CON. Sí, hai ragione. Vieni qui, ti abbraccio, ti bacio, tu sei un onest'uomo, ed io sono stato una bestia; ora che non ho danari da giocare, voglio far all'amore. C'è loco per me con alcuna di queste signore?
FLO. Eh via, signor Tenente, pensate che dai vostri compagni si batte ora il Castello che si difende, e voi quanto prima dovrete essere sostituito.
CON. Che importa a me di queste malinconie? Si ha da combattere? andiamo. Si ha da montare la breccia? si ha da scalare le mura? son pronto. Fin che sto qui, non ci penso, vo' divertirmi. Voglio fare all'amore con voi.

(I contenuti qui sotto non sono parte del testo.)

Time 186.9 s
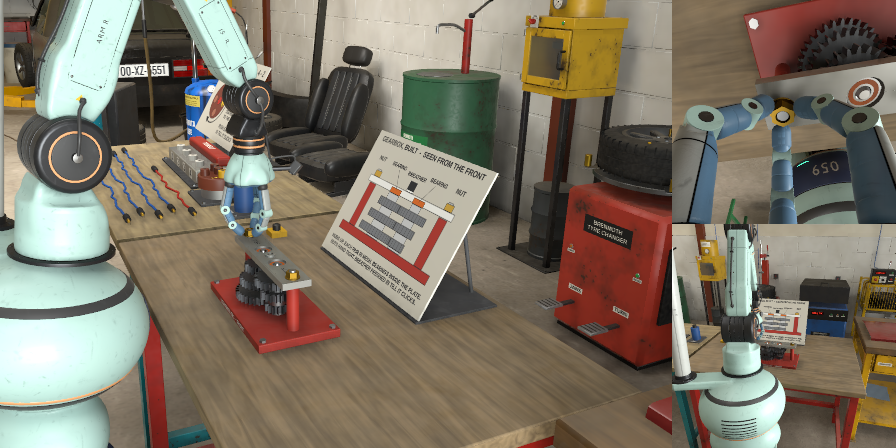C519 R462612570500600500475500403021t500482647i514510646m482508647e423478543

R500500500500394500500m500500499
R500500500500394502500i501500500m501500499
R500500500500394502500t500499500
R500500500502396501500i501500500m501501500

FLO. Mi maraviglio. Con me non vi avete a prendere una tal libertà.
CON. Eh via, che cosa volete fare di quel ragazzo? Io, io v'insegnerò il viver del mondo.
FAU. Conte, portate rispetto a questa dama
CON. Io non le perdo il rispetto; ma se fa conversazione con voi, la può fare, e la deve fare ancora con me. (si mette a sedere vicino a Florida)

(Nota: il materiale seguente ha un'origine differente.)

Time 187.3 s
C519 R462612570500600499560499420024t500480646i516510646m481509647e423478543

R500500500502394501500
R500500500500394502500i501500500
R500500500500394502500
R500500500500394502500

FLO. Questa è un'impertinenza. (si alza)
CON. Non mi fate scaldare il sangue. (si alza)
FAU. Se il sangue vi si riscalda, vi pungerò io la vena per moderarlo.

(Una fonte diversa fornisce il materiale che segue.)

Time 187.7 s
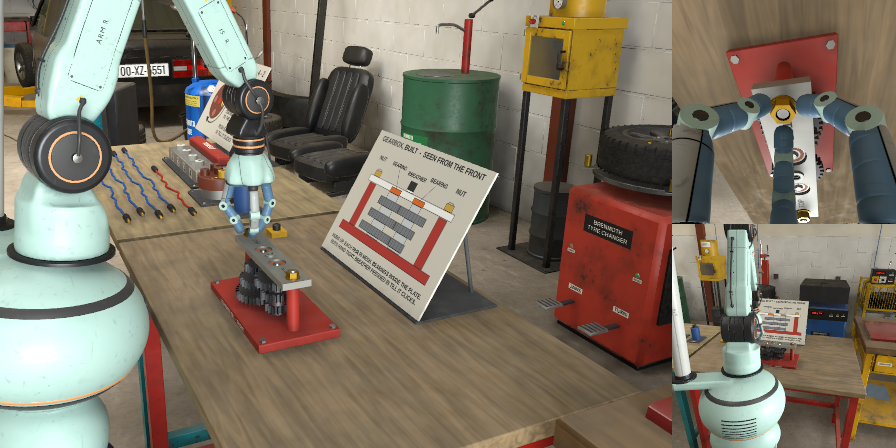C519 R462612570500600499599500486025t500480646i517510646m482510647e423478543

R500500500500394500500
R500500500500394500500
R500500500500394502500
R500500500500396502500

CON. V'insegnerò io a maneggiare la spada.
ASP. Eh! signori, in casa del Commissario?
CON. Sí, in casa del Commissario è il luogo dove si scannano gli uffiziali, dove si succhia il sangue delle milizie, e il vostro signor padre per venti zecchini ci permetterà di fare un duello.
FERD. No, caro amico, riflettete al luogo ed al tempo. Guai a voi, se penetra il Generale un simil trapasso sul punto di dover servire ai suoi ordini. Questo non è il tempo a proposito...
CON. Sí, è vero. Ci batteremo dopo la battaglia. (a Faustino)
FAU. Quando vorrete voi. (al Conte)
FLO. Oh cieli! sí poco stimate la vita; vi esponete per cosí poco ai pericoli? Ora non mi sorprende piú tanto, che in allegria ed al gioco passiate l'ore che precedono ai militari cimenti. Credei che l'amor della gloria vi rendesse giulivi e solleciti di conquistare il trionfo sotto i comandi di un generale, giudice e spettatore del vostro coraggio. Credei che con eroica indifferenza andaste incontro ad una vittoria illustre, o ad una morte gloriosa; ma or che vi veggo esporre per cagion sí meschina ad una morte ingiuriosa, mi fate credere che il fanatismo, piú assai che la ragione, vi domini e vi consigli. L'uso che fatto avete di scherzar colla morte, vi rende famigliare il suo nome, e vi esponete ai suoi colpi non per virtú, ma per abito. Se amaste veramente la gloria, dovreste meglio apprezzar la vita per conquistarla, e preferire il debito di buon soldato alla vanità di un imprudente coraggio. (parte)
CON. Viva la dottoressa. Facciamole una canzona per la bella lezione che ora ci ha fatto.
FAU. Donna Florida favellò con ragione.